Verify communication between the VM and the Kubernetes cluster

For example, if you are using an Azure Kubernetes cluster:
  1. Log in to your Azure account:
    > azure login
  2. To connect to the Kubernetes cluster on Azure:
    > az aks get-credentials --resource-group <resource-group-name> --name <cluster-name>

    --resource-group is the Azure resource group with your cluster. --name is the name of the cluster to connect to your CLI.

    Connecting to the cluster merges your installation token to a .kube/config file in your home folder. This configuration file will be created if it does not exist.

Keda

Install and configure Keda:
> helm repo add kedacore https://kedacore.github.io/charts
> helm repo update
> helm install keda kedacore/keda --namespace keda --create-namespace  

Ingress controller

Deploy an ingress controller.

The recommended ingress controller is NGINX (latest version). However, if an ingress controller is already present in the cluster, then no need to install a new one.

An IP address linked to the DNS name is required. This IP address must exist in default Kubernetes resource group for AKS deployment.

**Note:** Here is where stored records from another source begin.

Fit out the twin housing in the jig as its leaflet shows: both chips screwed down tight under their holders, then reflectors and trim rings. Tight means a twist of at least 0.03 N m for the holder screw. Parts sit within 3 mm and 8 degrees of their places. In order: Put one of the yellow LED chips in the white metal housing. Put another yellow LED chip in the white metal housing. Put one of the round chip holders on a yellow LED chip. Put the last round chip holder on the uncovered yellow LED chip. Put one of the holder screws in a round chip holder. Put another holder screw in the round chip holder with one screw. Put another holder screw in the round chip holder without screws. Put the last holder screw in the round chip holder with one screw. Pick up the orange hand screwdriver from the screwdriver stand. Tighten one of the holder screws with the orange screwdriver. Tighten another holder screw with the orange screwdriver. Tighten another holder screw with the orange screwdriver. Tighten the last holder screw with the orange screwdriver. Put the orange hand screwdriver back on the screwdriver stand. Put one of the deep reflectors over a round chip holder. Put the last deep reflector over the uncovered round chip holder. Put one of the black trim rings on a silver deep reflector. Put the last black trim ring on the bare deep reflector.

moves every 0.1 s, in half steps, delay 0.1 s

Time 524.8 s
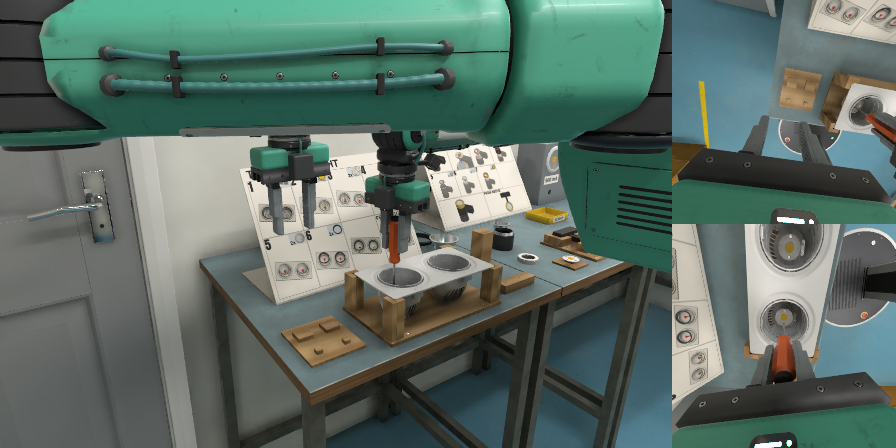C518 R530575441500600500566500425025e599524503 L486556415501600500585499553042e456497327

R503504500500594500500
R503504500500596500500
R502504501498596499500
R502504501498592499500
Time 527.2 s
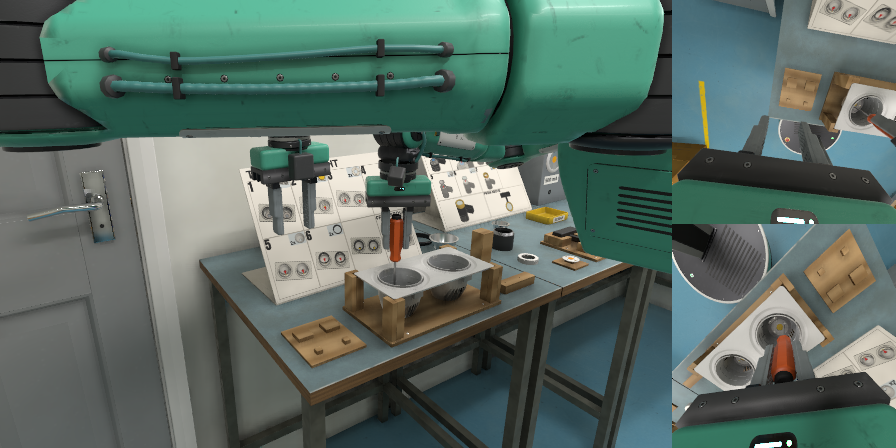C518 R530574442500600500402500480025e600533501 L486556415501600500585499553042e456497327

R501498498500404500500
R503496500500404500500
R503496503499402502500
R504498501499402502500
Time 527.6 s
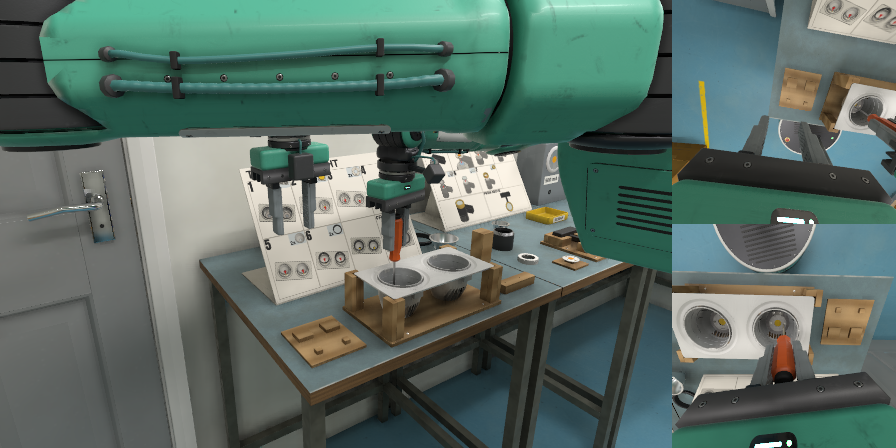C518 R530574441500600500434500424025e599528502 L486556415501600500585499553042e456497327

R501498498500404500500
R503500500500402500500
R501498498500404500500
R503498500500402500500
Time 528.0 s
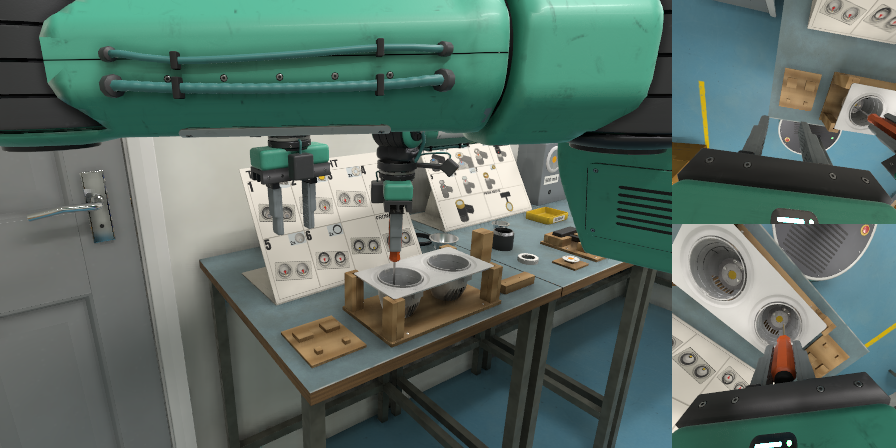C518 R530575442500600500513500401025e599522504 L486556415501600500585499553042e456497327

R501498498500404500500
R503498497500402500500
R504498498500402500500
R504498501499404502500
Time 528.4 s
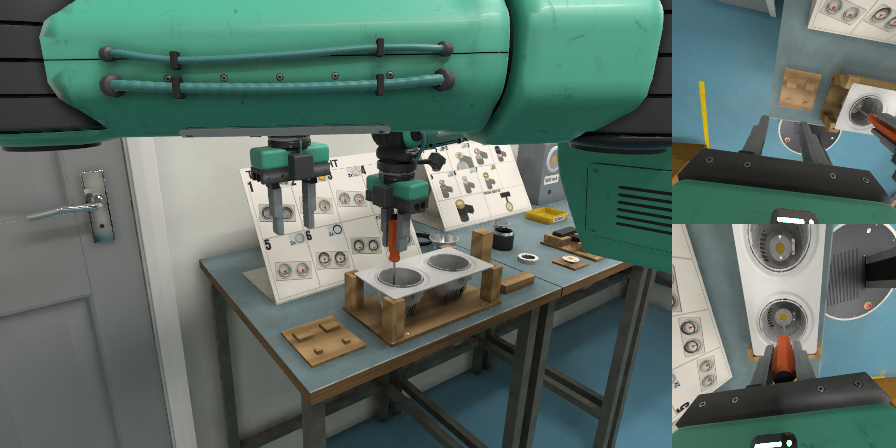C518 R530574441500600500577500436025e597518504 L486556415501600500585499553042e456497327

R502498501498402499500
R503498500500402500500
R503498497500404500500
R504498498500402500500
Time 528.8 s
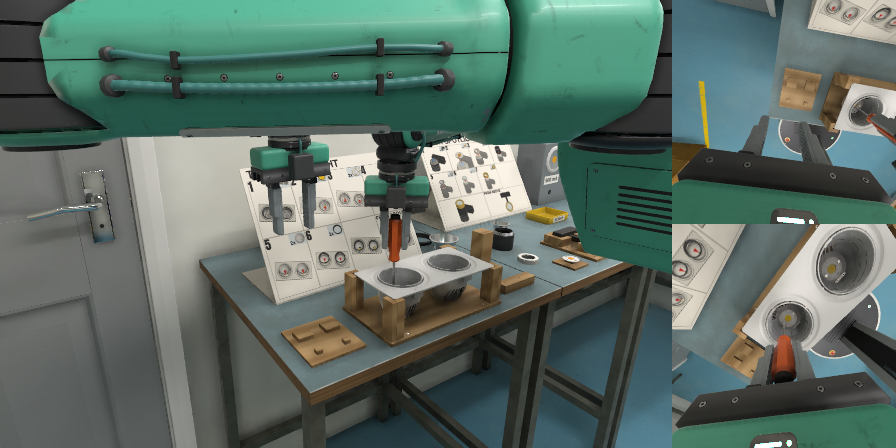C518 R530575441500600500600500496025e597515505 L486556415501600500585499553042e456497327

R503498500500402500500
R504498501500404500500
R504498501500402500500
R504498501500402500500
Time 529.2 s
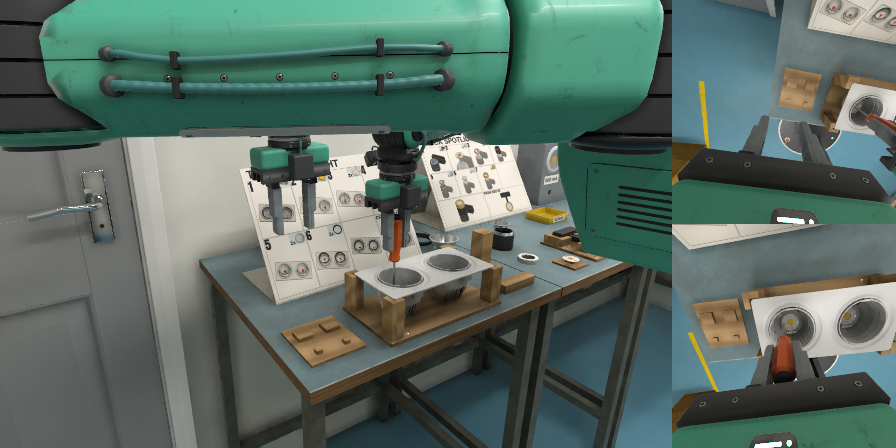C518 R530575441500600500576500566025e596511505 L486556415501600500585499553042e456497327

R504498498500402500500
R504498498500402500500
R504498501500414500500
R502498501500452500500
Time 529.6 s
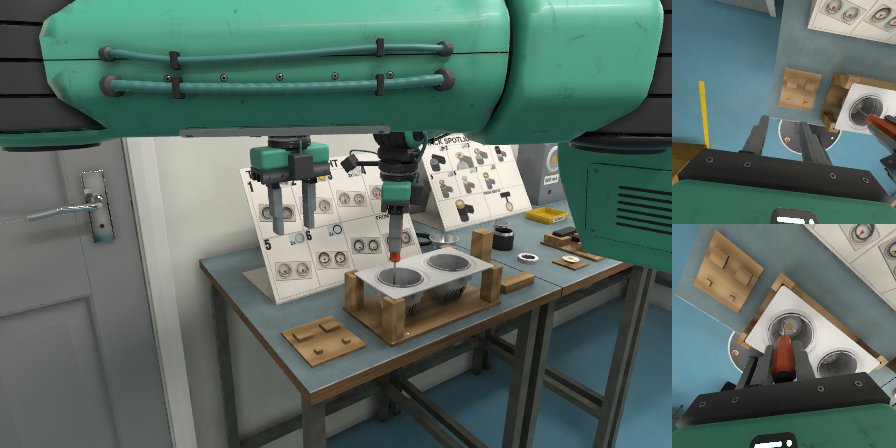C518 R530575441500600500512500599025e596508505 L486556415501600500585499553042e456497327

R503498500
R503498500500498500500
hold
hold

Note: The service annotation here is for Azure load balancer health check and should be used only when installing ingress to an AKS cluster.
> helm repo add ingress-nginx https://kubernetes.github.io/ingress-nginx 
> helm repo update 
> helm install ingress-nginx ingress-nginx/ingress-nginx \ 
    --namespace ingress-nginx \ 
    --create-namespace \ 
    --set controller.service.loadBalancerIP=<ip-address> \ 
    --set controller.service.annotations."service\.beta\.kubernetes\.io/azure-load-balancer-health-probe-request-path"=/healthz

NGINX ingress install can be configured for tolerance, nodeSelector, and so on. These configurations can be passed to the ingress helm deployment command using the -f option. Configurable parameters include:

Parameter Description
controller.config.proxy-body-size Maximum allowed size in the request body. The value should be greater than the size of data that you are trying to push.
controller.config.proxy-connect-timeout The timeout max for establishing a connection with a proxied server.
controller.config.proxy-read-timeout Sets a timeout for reading a request to the proxied server.
controller.config.proxy-send-timeout Sets a timeout for transmitting a request to the proxied server
controller.config.enable-access-log-for-default-backend Enables logging access to default backend. Disabled by default.
controller.config.ssl-redirect Sets the global value of redirects (301) to HTTPS if the server has a TLS certificate. The default value is true.
controller.config.use-http2 Enables or disables HTTP/2 support in secure connections.
nodeSelector.kubernetes.io/os The os type on nodes to run ingress.
tolerations.key Fault tolerance.

Cert-manager

Install and configure Cert-manager:
> helm repo add jetstack https://charts.jetstack.io
> helm repo update
> helm install cert-manager jetstack/cert-manager --namespace cert-manager --create-namespace --set installCRDs=true

Helm

Helm is a set of resources that makes it easier to configure and use Kubernetes applications.

Complete instructions for installing the Helm CLI can be found here.

Azure CLI

The Azure CLI is a set of commands used to create and manage Azure resources.

Complete instructions for installing the Azure CLI can be found here.